24 décembre au soir, je me retrouve d’un seul regard à être le cadeau d’un homme au sommet de sa gloire. 

J’ai les lèvres tout juste trempées de sang, tout en sachant que monsieur attend plus qu’un simple cadeau, il exige de fêter ce moment-là tel que le monde le lui doit. 
Car monsieur est grand; il n’est pas un humain ordinaire, il est plutôt de la race des rois parmi les faibles, et cela dans sa juste rétribution mentalement laide. 
« Abandonne ton corps » me dit ma petite voix intérieure, «  Ne regarde rien et laisse faire » dit mon être extérieur. Mais mon for intérieur s’en dédira « Force-toi à voir chacune des choses qu’il te fera, car pour rien au monde il ne faudrait que tu oublies une seule seconde la laideur de cette humanité rieuse d’une triste rancœur ». 
Puisqu’il en est ainsi, et que l’intérieur ne peut qu’avoir raison, de par son actif que l’ultérieur ne pourrait jamais avoir, et ce malgré les pleurs de ne connaître sa destinée avant l’heure du sale quart-d’heure, je décidai d’observer chaque seconde de cette avalanche de coups et de blessures physiques et… Quelle bêtise allais-je dire,  le psychologique n’est plus, depuis le cynisme prédictif que ma propre mère avait de mon emploi futur. 
Je regardai la scène tout en voulant en être l’acteur, et l’annonciateur. Sans qu’une seule fois on y abrège ma douleur, qui n’était qu’amplificateur de vigueur pour monsieur, à qui je fus offert pour mon plus grand malheur. 
C’est pourquoi j’aime observer l’humanité. Elle m’intrigue, me faisant presque oublier la douleur, je finis par anticiper chaque accès de démence et de violence.

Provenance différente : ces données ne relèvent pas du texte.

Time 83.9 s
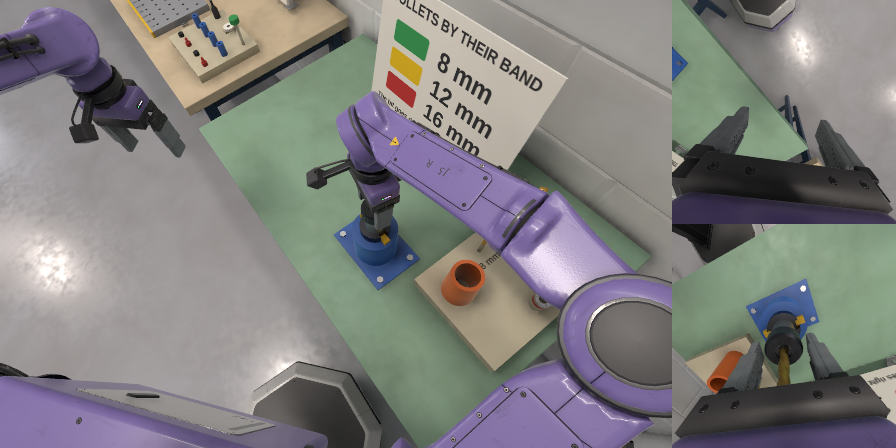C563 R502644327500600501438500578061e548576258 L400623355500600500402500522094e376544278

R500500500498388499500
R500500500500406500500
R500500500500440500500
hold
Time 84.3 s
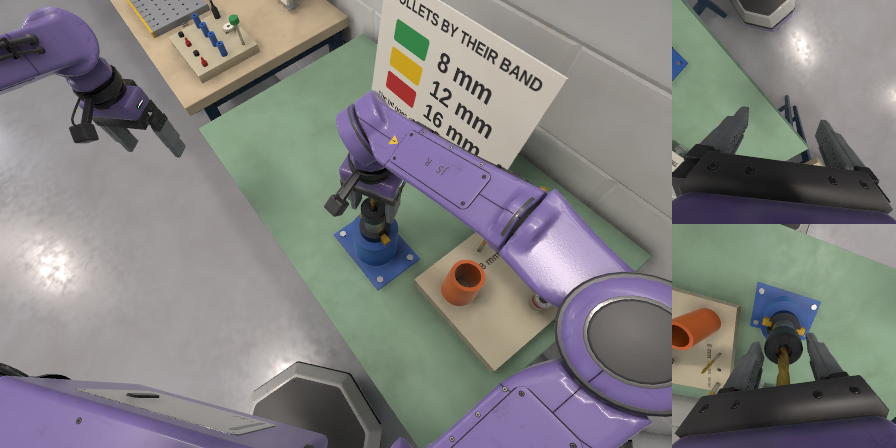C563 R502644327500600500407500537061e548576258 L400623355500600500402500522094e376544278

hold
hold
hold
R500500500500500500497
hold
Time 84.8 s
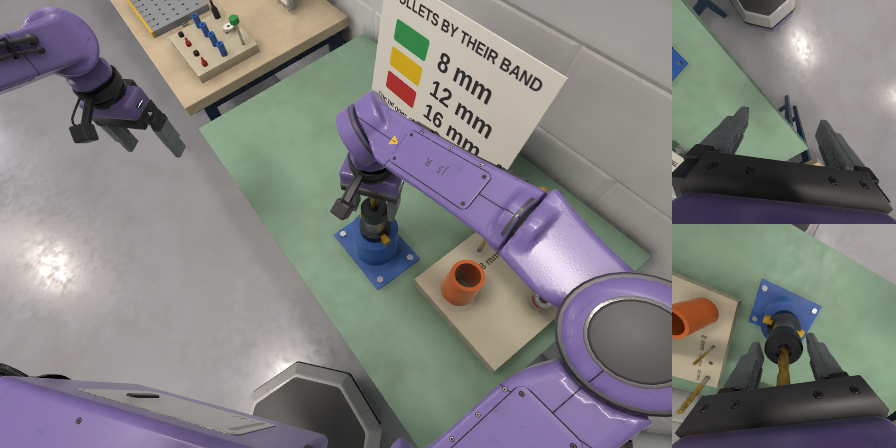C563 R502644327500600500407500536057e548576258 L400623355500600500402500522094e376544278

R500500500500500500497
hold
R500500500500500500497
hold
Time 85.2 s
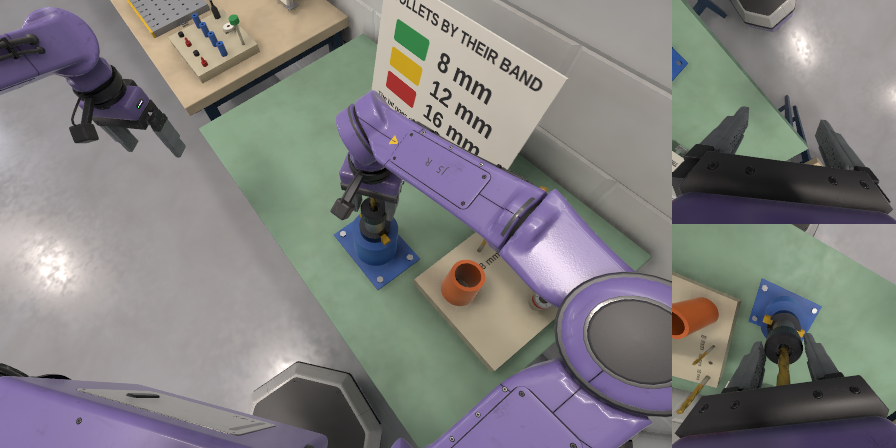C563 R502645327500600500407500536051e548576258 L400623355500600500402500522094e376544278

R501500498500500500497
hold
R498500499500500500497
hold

L’humain est fait décidément pour détruire tout ce qu’il peut, comme il le peut, quel qu’en soit le prix ; il le fera avec délectation et chaleur intérieure emplie de passion. 

 

L’humain n’a d’humanité que par définition, parce que lui-même s’en fait le parangon, mais nous savons au fond de nous que nos actes nous placent à la hauteur du plus abject des chacals.  
Regardez ce monsieur qui me tient la tête comme un vulgaire bout de steak, ce lord qui m’enfourne avec violence, on entend son halètement de plus en plus fort, je sens des vagues d’air qui viennent et reviennent sur le bas de ma nuque, c’est un chien qui baise une chienne, un salaud qui encule une salope, et un pédé qui enfourne une pute. 
La violence des mots est bien plus perverse que celle des coups, vous n’imaginez pas à quel point tous les mots qu’il me dit pèsent plus que le poids de son ventre sur le bas de mes reins. 
Je me suis promis d’observer sans déranger, je ne suis que l’objet du sujet, et c’est bel et bien lui qui est le sujet de mon observation. Je suis une souris de laboratoire, à qui l’on fait subir tous les sévices, pour mieux comprendre le fonctionnement de cette perversité, devenue virale et insoignable. 
Je le regarde droit dans les yeux, dieu que cela est mélodieux, sa bouche coule de désir, ses yeux saignent d’un loisir intense et l’espace s’emplit de gémissements qu’il aime à reproduire. 
Oui, j’aime observer l’humanité, jusqu’à ce que sous la violence, je m’évanouisse par manque de vivacité. 
L’humanité est belle, si l’on considère que la laideur est une création, et que toute création est un art ; l’art bien que subjectif n’en reste pas moins une oeuvre majeure, alors ma considération n’en est que plus appuyée sur la beauté de cette humanité laide de cœur. 
24 décembre au soir et je me rends compte qu’il est trop tard pour m’acheter un espoir.